Conociendo a Ashley, debía de ser eso, un juego, un extraño
intento de atraerlo hacia su tela de araña. Había parecido conforme
con la disolución de su matrimonio porque, según ella, siempre había
sabido que terminarían así. El divorcio en Italia seguía siendo un
asunto complicado y que él hubiera insistido en contraer matrimonio
en Canadá dejaba claro que no se lo tomaba en serio.
Se imaginó que aquella era su venganza. La gestación
subrogada no era legal en Italia y, sin duda, esa era la razón por la
que había llevado a aquella chica a Santa Firenze.
Era una pena que su hermana, Allegra, hubiera roto su
compromiso con el príncipe de ese país para casarse con su amigo,
el duque español Cristian Acosta, que no podría ayudarlo en aquella
situación.
Debería olvidar el asunto. Seguramente, la chica estaba
mintiendo. Y, aunque no fuera así, ¿por qué iba a importarle? No era
problema suyo.
Una punzada en la zona del corazón le dejó claro que no había
bebido suficiente y decidió remediarlo, pero entonces recordó lo que
la desconocida había dicho antes de marcharse.

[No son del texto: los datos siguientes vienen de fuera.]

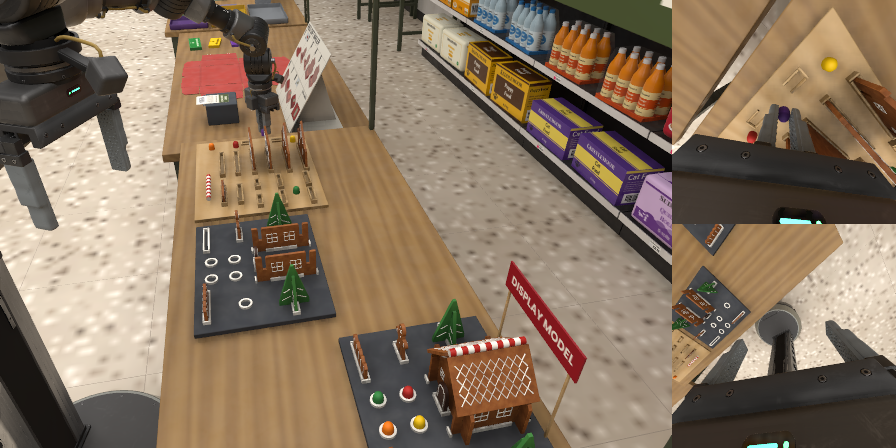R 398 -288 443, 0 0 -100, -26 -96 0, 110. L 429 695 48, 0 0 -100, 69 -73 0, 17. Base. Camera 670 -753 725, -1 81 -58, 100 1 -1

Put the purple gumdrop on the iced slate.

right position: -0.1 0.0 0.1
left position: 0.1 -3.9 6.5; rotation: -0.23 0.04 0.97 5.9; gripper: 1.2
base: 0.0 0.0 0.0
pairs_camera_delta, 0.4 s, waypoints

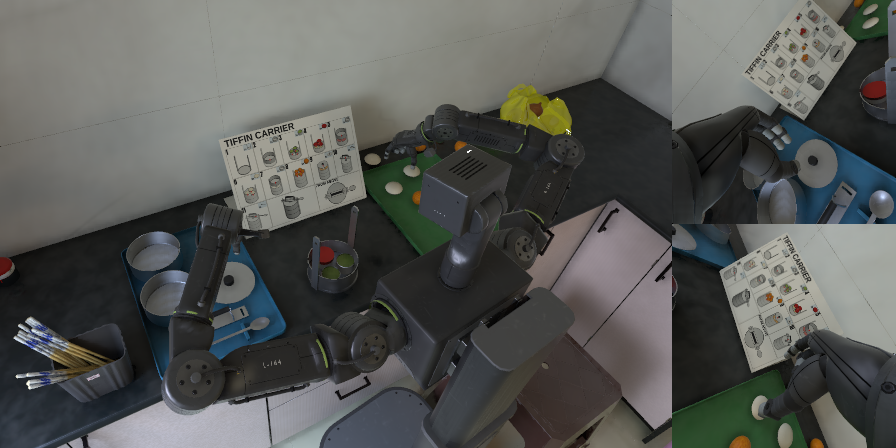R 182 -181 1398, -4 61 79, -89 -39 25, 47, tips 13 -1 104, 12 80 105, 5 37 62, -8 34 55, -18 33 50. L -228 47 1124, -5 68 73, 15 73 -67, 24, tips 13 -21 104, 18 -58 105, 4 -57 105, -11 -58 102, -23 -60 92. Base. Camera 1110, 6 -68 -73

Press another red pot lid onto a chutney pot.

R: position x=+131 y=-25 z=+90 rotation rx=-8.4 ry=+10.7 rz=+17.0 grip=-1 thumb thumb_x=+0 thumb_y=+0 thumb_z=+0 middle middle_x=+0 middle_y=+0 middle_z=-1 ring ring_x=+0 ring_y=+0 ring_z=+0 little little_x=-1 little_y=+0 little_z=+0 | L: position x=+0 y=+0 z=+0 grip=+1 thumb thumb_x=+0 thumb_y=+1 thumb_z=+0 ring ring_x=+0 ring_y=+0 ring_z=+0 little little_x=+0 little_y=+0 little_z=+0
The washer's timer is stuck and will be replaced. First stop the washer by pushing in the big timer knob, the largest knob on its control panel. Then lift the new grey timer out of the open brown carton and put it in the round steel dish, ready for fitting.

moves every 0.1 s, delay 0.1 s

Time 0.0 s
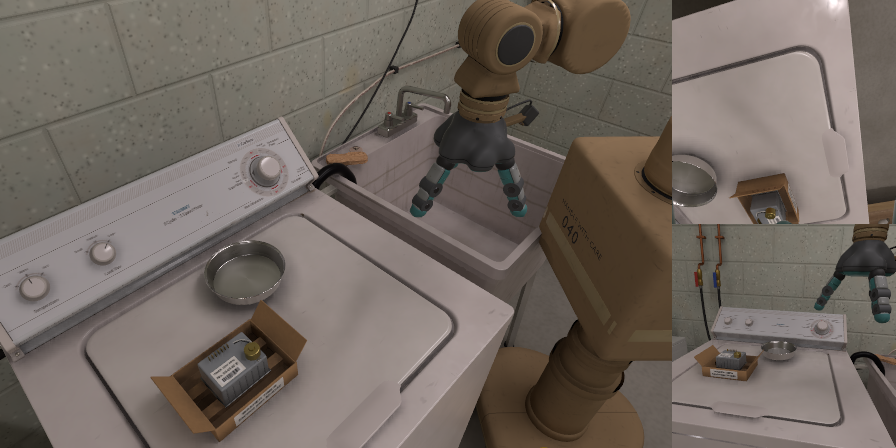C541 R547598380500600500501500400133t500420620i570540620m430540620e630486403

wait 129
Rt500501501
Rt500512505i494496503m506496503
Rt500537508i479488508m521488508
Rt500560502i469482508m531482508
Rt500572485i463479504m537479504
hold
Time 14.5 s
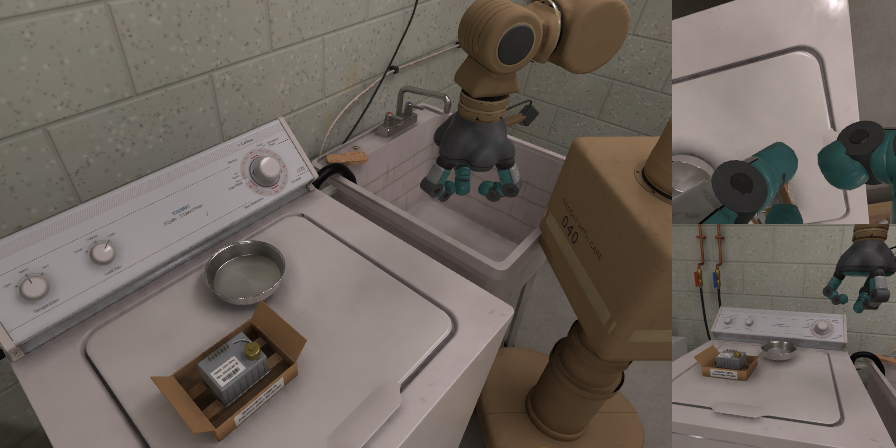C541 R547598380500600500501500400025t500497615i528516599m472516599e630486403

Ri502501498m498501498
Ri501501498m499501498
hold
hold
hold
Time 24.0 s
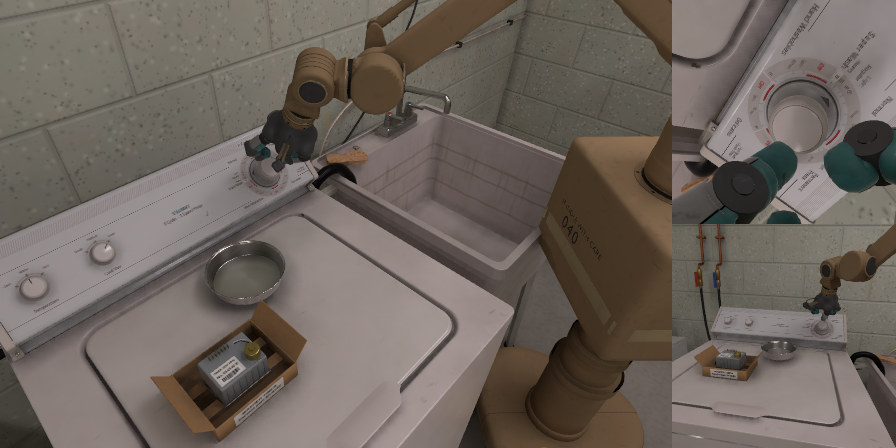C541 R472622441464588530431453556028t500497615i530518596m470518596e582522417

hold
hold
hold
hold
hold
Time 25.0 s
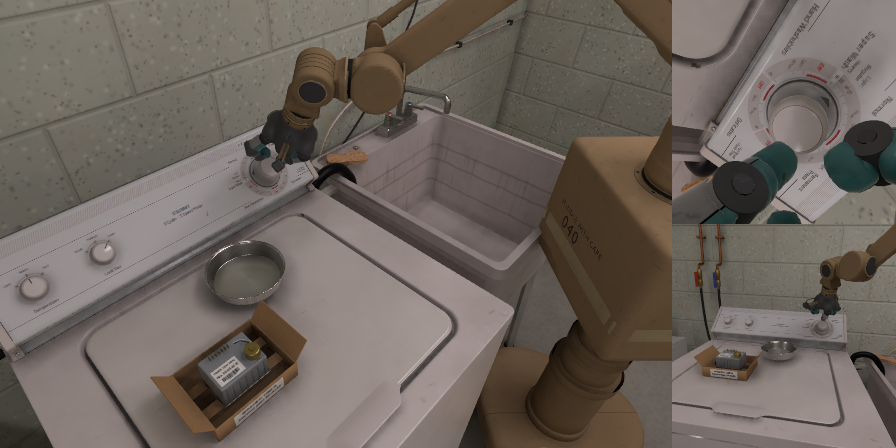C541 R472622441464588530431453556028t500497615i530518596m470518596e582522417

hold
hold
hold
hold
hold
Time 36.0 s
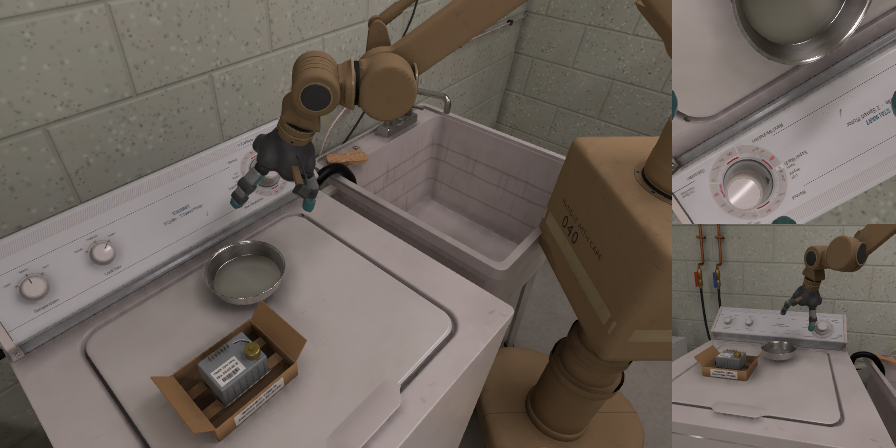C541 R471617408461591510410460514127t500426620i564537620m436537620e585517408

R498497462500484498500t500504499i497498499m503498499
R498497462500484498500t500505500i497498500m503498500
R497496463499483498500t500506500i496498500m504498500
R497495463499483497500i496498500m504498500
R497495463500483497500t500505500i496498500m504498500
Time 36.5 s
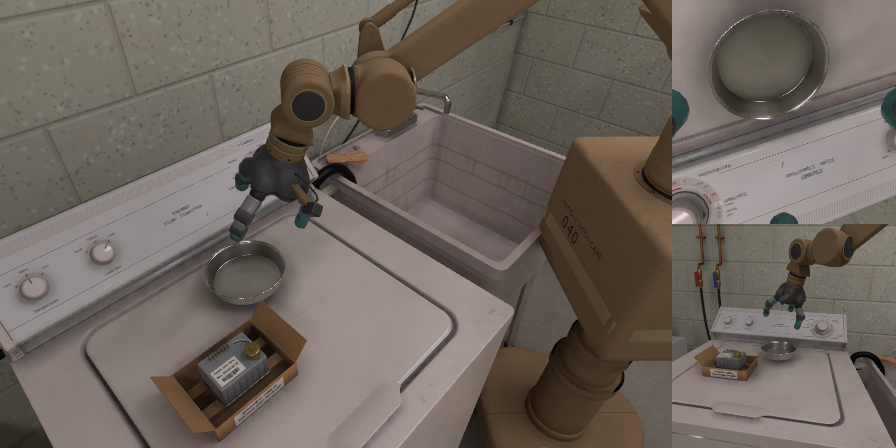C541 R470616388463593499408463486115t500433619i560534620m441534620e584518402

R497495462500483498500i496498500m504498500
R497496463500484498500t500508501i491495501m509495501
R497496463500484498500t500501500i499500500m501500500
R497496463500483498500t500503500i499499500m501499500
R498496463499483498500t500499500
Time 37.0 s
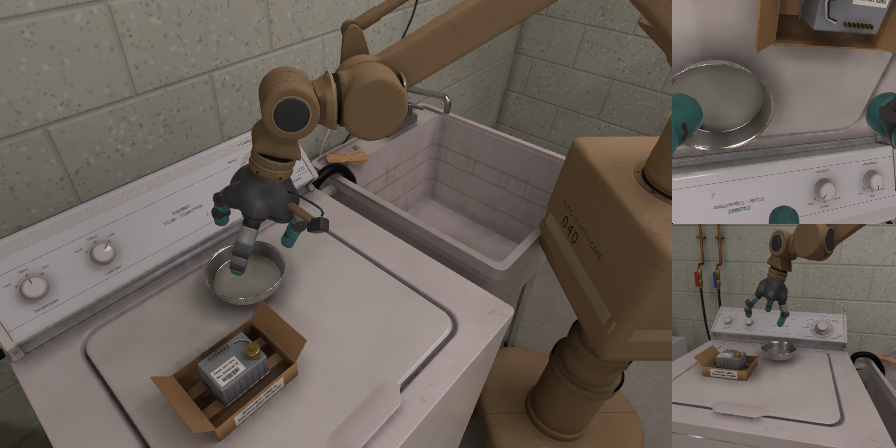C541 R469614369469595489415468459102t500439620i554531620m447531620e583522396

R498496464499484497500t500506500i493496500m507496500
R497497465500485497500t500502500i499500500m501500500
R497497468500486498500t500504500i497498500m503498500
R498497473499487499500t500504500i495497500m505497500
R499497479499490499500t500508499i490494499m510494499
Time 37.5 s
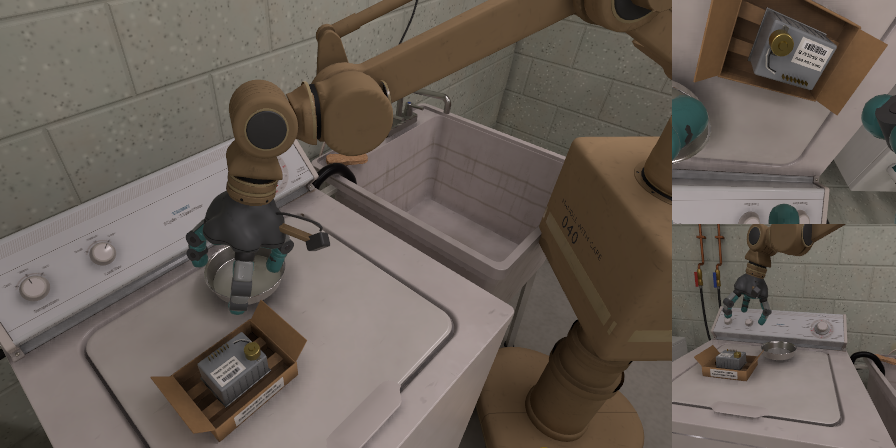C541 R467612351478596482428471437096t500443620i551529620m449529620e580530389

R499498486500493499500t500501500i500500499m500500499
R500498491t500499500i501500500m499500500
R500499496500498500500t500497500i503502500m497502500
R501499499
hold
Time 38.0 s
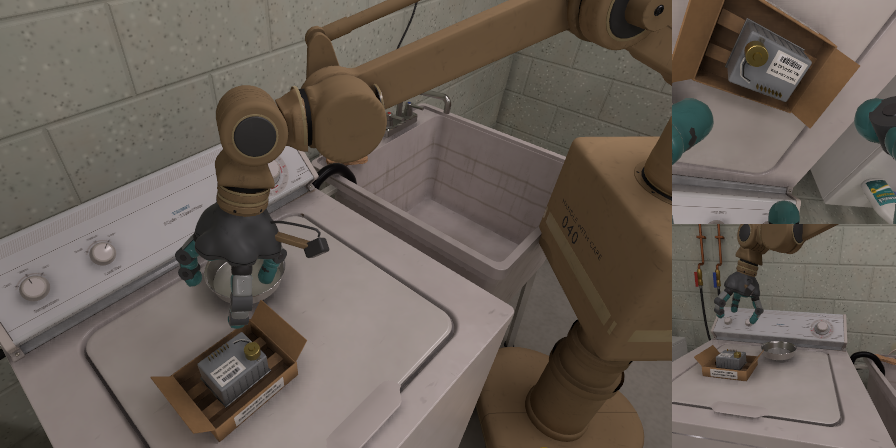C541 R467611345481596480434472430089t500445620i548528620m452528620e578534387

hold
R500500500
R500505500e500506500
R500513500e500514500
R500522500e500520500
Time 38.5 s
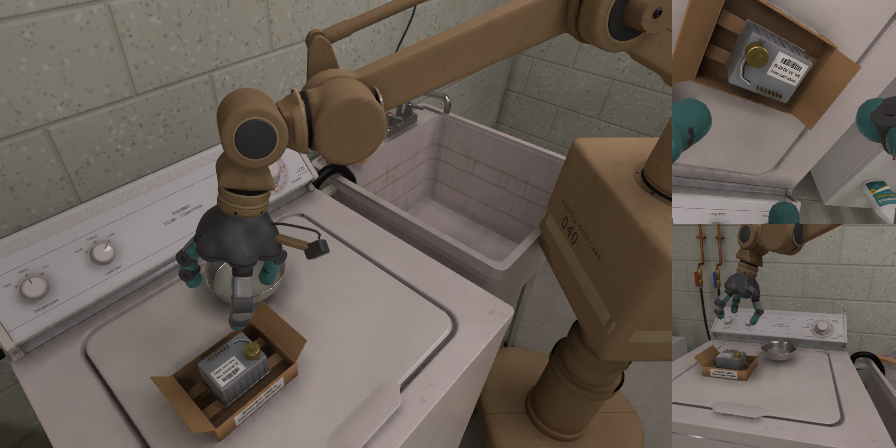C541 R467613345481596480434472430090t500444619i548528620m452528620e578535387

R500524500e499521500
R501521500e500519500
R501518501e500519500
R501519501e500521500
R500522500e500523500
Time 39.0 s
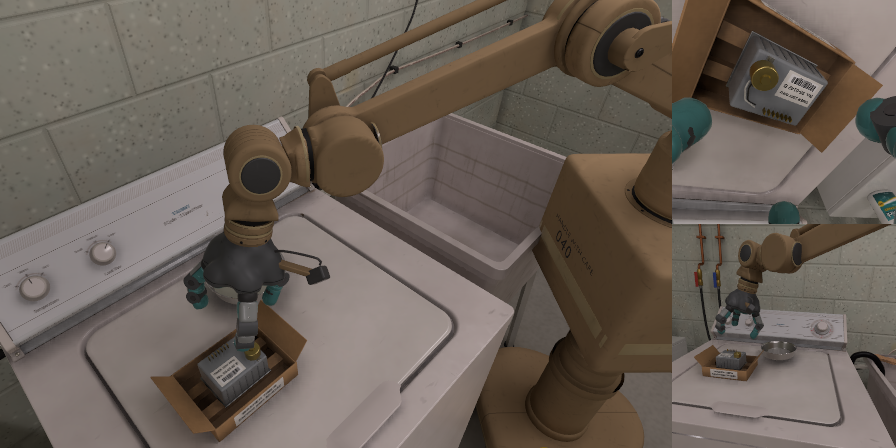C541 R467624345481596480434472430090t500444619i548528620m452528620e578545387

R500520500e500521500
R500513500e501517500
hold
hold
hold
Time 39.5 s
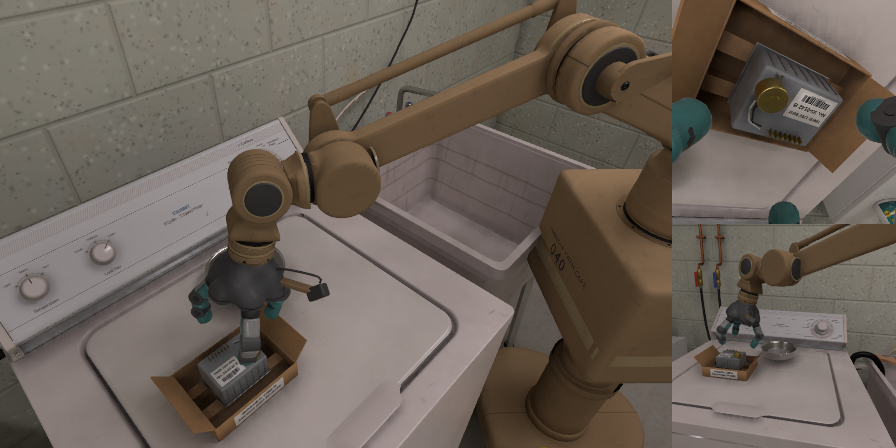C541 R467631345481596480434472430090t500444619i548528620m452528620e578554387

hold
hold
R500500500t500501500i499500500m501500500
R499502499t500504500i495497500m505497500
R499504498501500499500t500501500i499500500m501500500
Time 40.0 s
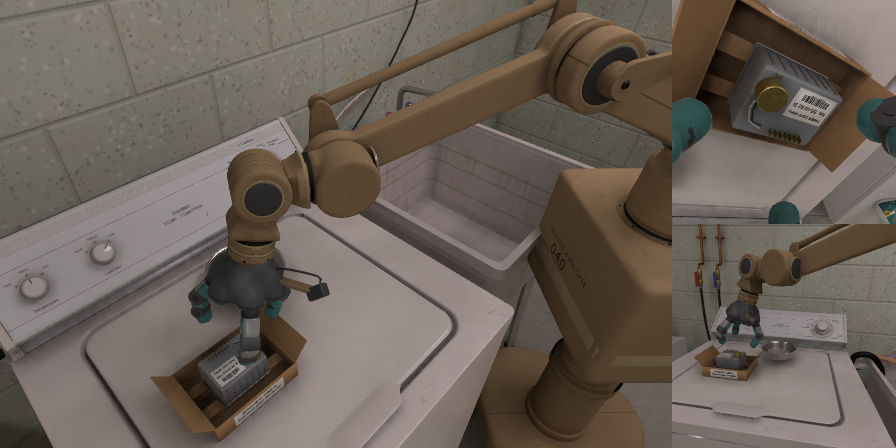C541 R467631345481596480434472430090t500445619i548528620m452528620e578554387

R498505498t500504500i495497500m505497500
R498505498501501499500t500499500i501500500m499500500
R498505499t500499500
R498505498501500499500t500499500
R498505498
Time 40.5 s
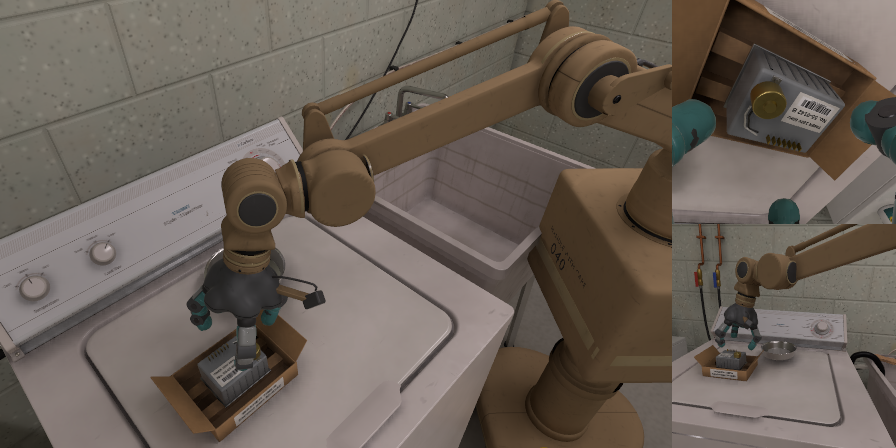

Trabajaba en un bar cerca del Coliseo…
Renzo tomó una botella de whisky. No tenía sentido buscar a una mujer que, casi con toda seguridad, solo intentaba sacarle
dinero.
Pero la posibilidad seguía ahí y no podía dejar de darle vueltas.
No podía olvidarlo por Jillian, por todo lo que había ocurrido con ella.
Decidido, dejó la botella y se dirigió a la puerta. Iría al bar y se
enfrentaría a aquella mujer. Solo así podría volver a casa y dormir en
paz, sabiendo que era una mentirosa y que no había ningún hijo en
camino.
Se detuvo un momento para reflexionar. Tal vez estaba siendo
demasiado suspicaz, pero, dada su historia, era lo más sensato.
Había perdido un hijo y no estaba dispuesto a perder otro.